To amend the Animal Welfare Act to allow for the retirement of certain animals used in Federal research, and for other purposes.
Summary
What This Bill Does
The bill provides placement of animals used in federal research Section 14 of the Animal Welfare Act (7 U.S.C and provides standards for Federal facilities. It relies on definition changes, appropriations, tax rate changes, and compliance mandates. The main policy areas are Healthcare Consumers, Environment, Criminal Justice, and Healthcare.
Who Benefits and How
Researchers and scientific institutions affected by the bill could face lower compliance burdens, Patients and health care consumers affected by the bill could face lower compliance burdens, and Law enforcement, justice-system actors, and affected communities could face lower compliance burdens.

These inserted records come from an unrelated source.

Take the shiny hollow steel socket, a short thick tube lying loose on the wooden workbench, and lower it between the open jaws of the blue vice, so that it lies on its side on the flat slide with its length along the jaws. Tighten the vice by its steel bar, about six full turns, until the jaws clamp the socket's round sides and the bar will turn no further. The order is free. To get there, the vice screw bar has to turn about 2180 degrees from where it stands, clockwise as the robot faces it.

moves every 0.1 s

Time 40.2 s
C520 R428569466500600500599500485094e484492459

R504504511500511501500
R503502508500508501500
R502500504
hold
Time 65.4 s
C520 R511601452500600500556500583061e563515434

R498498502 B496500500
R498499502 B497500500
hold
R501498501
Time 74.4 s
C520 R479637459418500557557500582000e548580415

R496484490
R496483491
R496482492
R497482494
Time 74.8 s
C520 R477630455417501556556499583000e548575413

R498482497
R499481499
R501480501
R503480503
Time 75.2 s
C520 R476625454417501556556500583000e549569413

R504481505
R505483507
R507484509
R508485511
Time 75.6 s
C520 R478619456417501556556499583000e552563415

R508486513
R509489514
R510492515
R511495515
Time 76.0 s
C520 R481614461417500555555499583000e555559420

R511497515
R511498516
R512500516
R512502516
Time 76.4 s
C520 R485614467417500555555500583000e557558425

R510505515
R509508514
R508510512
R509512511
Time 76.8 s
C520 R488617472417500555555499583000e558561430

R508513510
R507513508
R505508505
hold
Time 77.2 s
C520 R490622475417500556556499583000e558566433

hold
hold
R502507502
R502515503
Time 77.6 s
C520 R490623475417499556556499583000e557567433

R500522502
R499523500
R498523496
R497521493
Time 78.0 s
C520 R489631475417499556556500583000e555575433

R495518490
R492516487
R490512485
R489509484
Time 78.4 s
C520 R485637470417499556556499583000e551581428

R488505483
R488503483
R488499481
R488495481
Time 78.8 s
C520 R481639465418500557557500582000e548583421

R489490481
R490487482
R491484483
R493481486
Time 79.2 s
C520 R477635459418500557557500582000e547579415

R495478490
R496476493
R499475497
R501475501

Who Bears the Burden and How
Federal, state, or local agencies responsible for implementing the clause would take on compliance duties.
Key Provisions
- Provides placement of animals used in federal research Section 14 of the Animal Welfare Act (7 U.S.C.
- Provides standards for Federal facilities.
Evidence Chain:
This summary is generated from the full bill text using AI analysis. Expand "Detailed Analysis" below for identified beneficiaries/burden bearers with clause-level evidence links.
At a Glance
What This Bill Does
The bill provides placement of animals used in federal research Section 14 of the Animal Welfare Act (7 U.S.C and provides standards for Federal facilities.
Key Policy Areas
Healthcare Consumers, Environment, Criminal Justice, Healthcare
Primary Purpose
The bill provides placement of animals used in federal research Section 14 of the Animal Welfare Act (7 U.S.C and provides standards for Federal facilities.
Policy Domains
Whole bill
Identified Gains
- Researchers and scientific institutions affected by the bill
- Patients and health care consumers affected by the bill
- Law enforcement, justice-system actors, and affected communities
- Environmental and public health interests affected by the bill
Identified Costs
- Federal, state, or local agencies responsible for implementing the clause
Sponsors
Legislative Progress
IntroducedMs. Collins (for herself, Mr. Peters, Mr. Whitehouse, Mr. Hickenlooper, …
Stakeholder Effects
cui bono?How this legislation distributes effects. Mention counts reflect frequency, not effect magnitude.
Law enforcement, justice-system actors, and affected communities
Bill Structure & Actor Mappings
Who is "The Secretary" in each section?
We use a combination of our own taxonomy and classification in addition to large language models to assess meaning and potential beneficiaries. High confidence means strong textual evidence. Always verify with the original bill text.